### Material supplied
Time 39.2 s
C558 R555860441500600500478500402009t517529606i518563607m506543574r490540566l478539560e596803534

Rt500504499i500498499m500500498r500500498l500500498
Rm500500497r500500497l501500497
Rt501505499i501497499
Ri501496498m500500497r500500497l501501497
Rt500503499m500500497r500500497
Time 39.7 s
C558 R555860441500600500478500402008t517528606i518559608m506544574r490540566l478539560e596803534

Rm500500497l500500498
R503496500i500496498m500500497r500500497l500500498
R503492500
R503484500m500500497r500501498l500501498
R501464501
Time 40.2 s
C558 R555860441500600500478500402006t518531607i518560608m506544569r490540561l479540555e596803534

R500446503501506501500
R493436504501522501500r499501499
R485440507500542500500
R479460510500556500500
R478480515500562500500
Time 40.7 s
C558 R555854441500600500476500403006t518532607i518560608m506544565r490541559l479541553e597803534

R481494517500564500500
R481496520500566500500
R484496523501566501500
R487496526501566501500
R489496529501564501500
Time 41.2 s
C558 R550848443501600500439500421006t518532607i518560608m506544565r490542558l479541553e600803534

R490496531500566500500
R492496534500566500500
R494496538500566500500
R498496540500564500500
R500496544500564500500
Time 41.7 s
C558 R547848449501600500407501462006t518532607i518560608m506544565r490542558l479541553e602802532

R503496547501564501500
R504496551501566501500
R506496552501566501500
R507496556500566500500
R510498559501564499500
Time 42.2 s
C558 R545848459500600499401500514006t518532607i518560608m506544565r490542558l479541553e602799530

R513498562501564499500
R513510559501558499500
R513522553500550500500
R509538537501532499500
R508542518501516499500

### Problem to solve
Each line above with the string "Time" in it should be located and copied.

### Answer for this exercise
Time 39.2 s
Time 39.7 s
Time 40.2 s
Time 40.7 s
Time 41.2 s
Time 41.7 s
Time 42.2 s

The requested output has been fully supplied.